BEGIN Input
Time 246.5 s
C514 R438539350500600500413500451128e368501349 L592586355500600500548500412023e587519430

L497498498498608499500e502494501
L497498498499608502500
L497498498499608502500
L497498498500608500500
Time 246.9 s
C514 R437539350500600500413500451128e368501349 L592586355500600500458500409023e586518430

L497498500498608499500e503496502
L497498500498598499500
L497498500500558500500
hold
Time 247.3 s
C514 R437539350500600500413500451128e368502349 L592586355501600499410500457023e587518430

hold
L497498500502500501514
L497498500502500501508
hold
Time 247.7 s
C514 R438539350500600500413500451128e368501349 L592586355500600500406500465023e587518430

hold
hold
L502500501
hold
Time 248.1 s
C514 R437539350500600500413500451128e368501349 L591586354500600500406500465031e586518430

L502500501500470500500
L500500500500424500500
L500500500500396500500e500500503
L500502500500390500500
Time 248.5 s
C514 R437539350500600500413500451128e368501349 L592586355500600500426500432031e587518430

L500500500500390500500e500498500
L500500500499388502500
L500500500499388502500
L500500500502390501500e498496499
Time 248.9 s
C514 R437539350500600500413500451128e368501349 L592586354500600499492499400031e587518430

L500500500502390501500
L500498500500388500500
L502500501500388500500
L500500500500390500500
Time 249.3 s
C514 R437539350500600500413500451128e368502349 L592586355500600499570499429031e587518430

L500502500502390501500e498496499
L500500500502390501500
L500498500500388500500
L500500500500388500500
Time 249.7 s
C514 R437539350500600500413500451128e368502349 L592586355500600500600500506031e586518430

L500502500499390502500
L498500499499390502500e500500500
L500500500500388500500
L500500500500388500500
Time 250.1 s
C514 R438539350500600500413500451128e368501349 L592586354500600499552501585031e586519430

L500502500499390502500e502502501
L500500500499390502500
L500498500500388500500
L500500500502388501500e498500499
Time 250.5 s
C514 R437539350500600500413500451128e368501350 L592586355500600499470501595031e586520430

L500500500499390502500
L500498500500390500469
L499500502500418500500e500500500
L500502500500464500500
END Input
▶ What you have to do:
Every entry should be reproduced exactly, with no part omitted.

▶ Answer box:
Time 246.5 s
C514 R438539350500600500413500451128e368501349 L592586355500600500548500412023e587519430

L497498498498608499500e502494501
L497498498499608502500
L497498498499608502500
L497498498500608500500
Time 246.9 s
C514 R437539350500600500413500451128e368501349 L592586355500600500458500409023e586518430

L497498500498608499500e503496502
L497498500498598499500
L497498500500558500500
hold
Time 247.3 s
C514 R437539350500600500413500451128e368502349 L592586355501600499410500457023e587518430

hold
L497498500502500501514
L497498500502500501508
hold
Time 247.7 s
C514 R438539350500600500413500451128e368501349 L592586355500600500406500465023e587518430

hold
hold
L502500501
hold
Time 248.1 s
C514 R437539350500600500413500451128e368501349 L591586354500600500406500465031e586518430

L502500501500470500500
L500500500500424500500
L500500500500396500500e500500503
L500502500500390500500
Time 248.5 s
C514 R437539350500600500413500451128e368501349 L592586355500600500426500432031e587518430

L500500500500390500500e500498500
L500500500499388502500
L500500500499388502500
L500500500502390501500e498496499
Time 248.9 s
C514 R437539350500600500413500451128e368501349 L592586354500600499492499400031e587518430

L500500500502390501500
L500498500500388500500
L502500501500388500500
L500500500500390500500
Time 249.3 s
C514 R437539350500600500413500451128e368502349 L592586355500600499570499429031e587518430

L500502500502390501500e498496499
L500500500502390501500
L500498500500388500500
L500500500500388500500
Time 249.7 s
C514 R437539350500600500413500451128e368502349 L592586355500600500600500506031e586518430

L500502500499390502500
L498500499499390502500e500500500
L500500500500388500500
L500500500500388500500
Time 250.1 s
C514 R438539350500600500413500451128e368501349 L592586354500600499552501585031e586519430

L500502500499390502500e502502501
L500500500499390502500
L500498500500388500500
L500500500502388501500e498500499
Time 250.5 s
C514 R437539350500600500413500451128e368501350 L592586355500600499470501595031e586520430

L500500500499390502500
L500498500500390500469
L499500502500418500500e500500500
L500502500500464500500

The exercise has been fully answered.